Laweyan– Kampung Laweyan merupakan saksi bisu pergerakan nasional serta perjuangan kemerdekaan Indonesia melawan penjajah. Sarekat Dagang Islam pun juga didirikan di laweyah oleh K.H. Samanhudi pada tanggal 16 Oktober 1905. Serikat Dagang Islam dibentuk sebagai perkumpulan pedagang Islam yang menentang masuknya pedagang asing, khususnya Tionghoa dan Eropa yang menguasai ekonomi pada masa itu.

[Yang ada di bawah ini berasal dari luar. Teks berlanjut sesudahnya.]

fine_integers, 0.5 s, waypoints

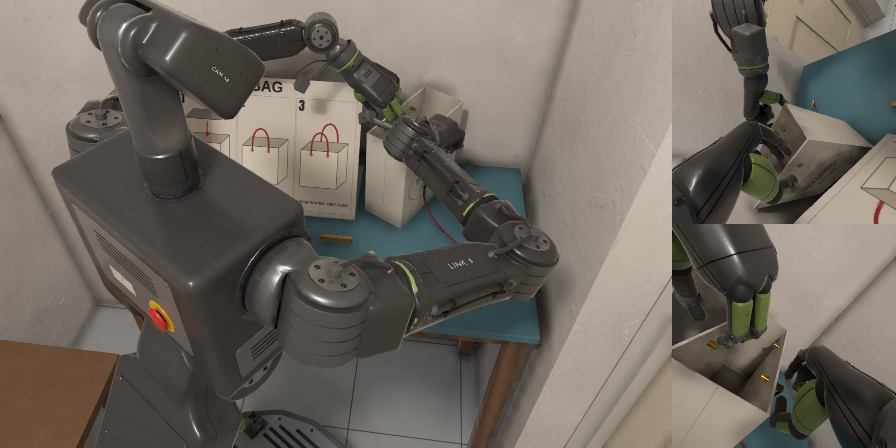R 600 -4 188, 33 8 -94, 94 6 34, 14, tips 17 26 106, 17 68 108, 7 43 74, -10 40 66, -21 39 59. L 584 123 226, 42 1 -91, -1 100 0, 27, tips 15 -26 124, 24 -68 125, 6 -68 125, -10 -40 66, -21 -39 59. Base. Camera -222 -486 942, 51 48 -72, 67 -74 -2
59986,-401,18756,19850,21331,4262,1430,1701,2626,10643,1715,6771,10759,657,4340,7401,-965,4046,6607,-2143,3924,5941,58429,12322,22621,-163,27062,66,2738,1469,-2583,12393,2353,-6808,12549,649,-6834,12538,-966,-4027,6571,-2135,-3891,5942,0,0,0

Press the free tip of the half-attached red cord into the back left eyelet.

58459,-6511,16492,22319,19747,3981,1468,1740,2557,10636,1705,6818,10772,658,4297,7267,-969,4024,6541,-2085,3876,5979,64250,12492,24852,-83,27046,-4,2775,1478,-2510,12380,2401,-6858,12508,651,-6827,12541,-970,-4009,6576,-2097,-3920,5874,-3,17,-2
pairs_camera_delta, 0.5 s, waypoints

Serikat Dagang Islam inilah yang nantinya akan menjadi pelopor pergerakan nasional di Indonesia. Keberadaan serikat dagang ini menjadi inspirasi pergerakan-pergerakan lain, seperti salah satunya Boedi Oetomo yang beridiri tiga tahun setelah munculnya Serikat Dagang Islam. K.H. Samanhudi merupakan seorang pebisnis batik yang kaya, namun kekayaannya habis dijual untuk perjuangan kemerdekaan Indonesia. Meski begitu, di Laweyan sendiri masih tersisa beberapa peninggalan beliau.

Rumah K.H. Samanhudi masih berdiri hingga saat ini di Laweyan. Presiden Soekarno memberikan sebuah rumah kepada K.H. Samanhudi yang hingga saat in masih dihuni oleh keturunannya. Rumah ini berada tak jauh dari Masjid Laweyan dan makam Ki Ageng Henis.

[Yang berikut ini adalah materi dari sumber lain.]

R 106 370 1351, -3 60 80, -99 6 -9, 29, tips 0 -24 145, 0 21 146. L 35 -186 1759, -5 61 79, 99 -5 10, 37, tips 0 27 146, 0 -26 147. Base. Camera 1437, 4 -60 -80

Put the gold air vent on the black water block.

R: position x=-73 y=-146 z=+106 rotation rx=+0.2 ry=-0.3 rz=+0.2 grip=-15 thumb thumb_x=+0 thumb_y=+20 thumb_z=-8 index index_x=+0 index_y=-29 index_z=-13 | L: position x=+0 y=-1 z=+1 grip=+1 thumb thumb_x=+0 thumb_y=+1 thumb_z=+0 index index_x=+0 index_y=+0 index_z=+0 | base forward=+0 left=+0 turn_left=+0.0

Makam K.H Samanhudi pun juga masih berlokasi di Laweyan. Makam tokoh KH Samanhudi berada di Desa Banaran, Kecamatan Grogol, di kompleks pemakaman tak jauh dari keberadaan situs Bandar Kabanaran Laweyan. Kondisi makam beliau saat ini kurang terawat kaerna dimakan zaman, meski begitu masih banyak peziarah yang mengunjungi makam tersebut, termasuk tokoh-tokoh nasional.

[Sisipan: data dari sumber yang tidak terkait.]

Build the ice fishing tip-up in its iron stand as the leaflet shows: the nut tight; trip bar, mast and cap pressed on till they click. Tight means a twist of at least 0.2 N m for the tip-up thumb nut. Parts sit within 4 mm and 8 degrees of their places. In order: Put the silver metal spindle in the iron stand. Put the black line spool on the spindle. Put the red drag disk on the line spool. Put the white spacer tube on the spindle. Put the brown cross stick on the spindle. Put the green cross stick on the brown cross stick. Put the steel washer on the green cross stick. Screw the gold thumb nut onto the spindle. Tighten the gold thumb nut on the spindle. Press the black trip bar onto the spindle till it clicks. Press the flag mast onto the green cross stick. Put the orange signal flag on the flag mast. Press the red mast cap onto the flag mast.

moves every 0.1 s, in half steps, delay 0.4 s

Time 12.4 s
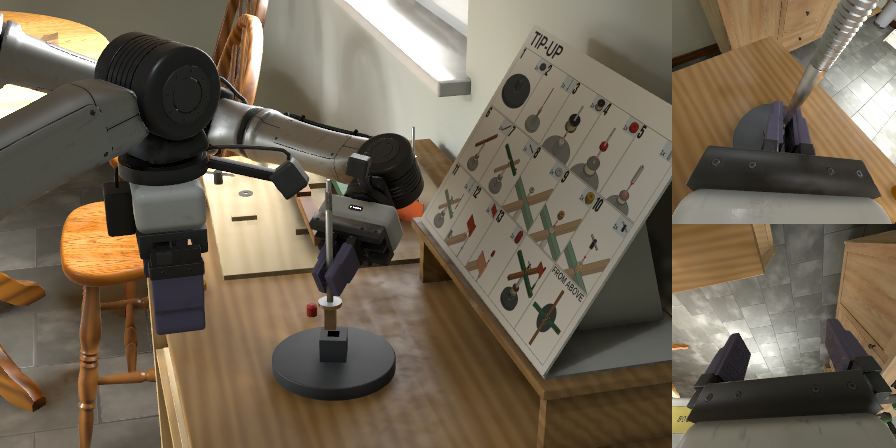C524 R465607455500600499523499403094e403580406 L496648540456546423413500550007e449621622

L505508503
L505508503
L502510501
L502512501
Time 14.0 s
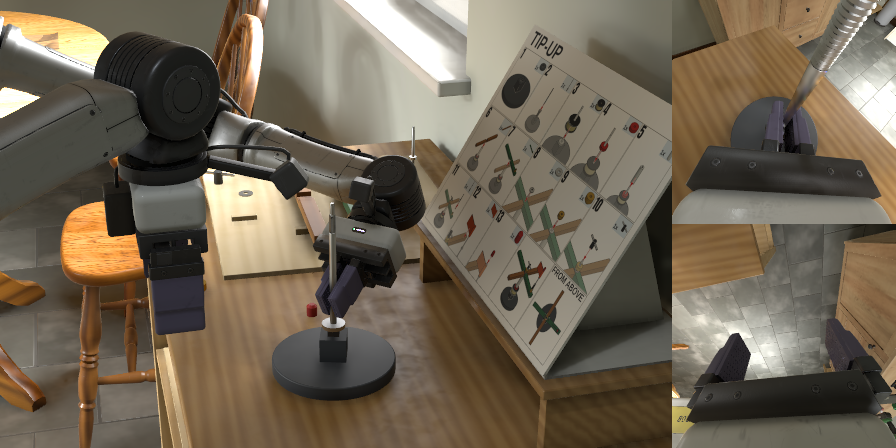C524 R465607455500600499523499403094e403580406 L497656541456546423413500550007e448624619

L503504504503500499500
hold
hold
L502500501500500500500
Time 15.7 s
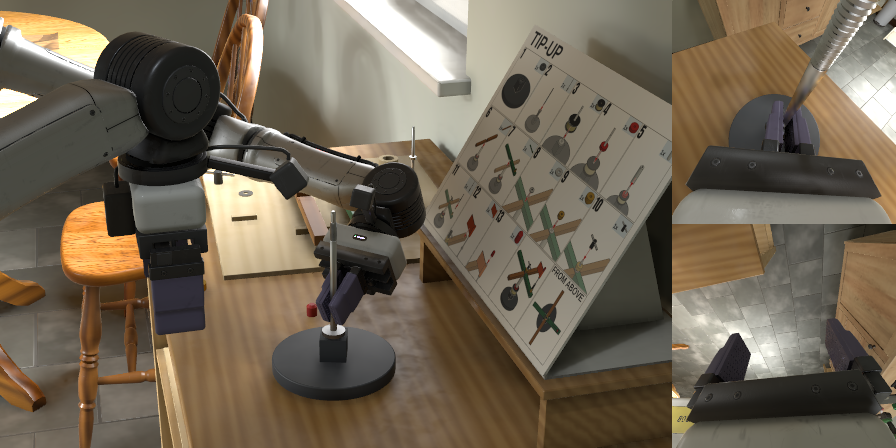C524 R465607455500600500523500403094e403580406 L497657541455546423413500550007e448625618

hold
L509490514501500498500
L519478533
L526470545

Menempati sebuah ruangan kecil di kantor Kelurahan Sondakan, Laweyan, terdapatlah Museum K.H. Samanhudi. Museum menyimpan beberapa artefak dan dokumen berupa teks tentang kehidupan K.H Samanhudi yang memiliki nama kecil Sudarno Nadi. Juga, terdapat beberapa foto Samanhudi saat berjuang merintis Sarekat Dagang Islam.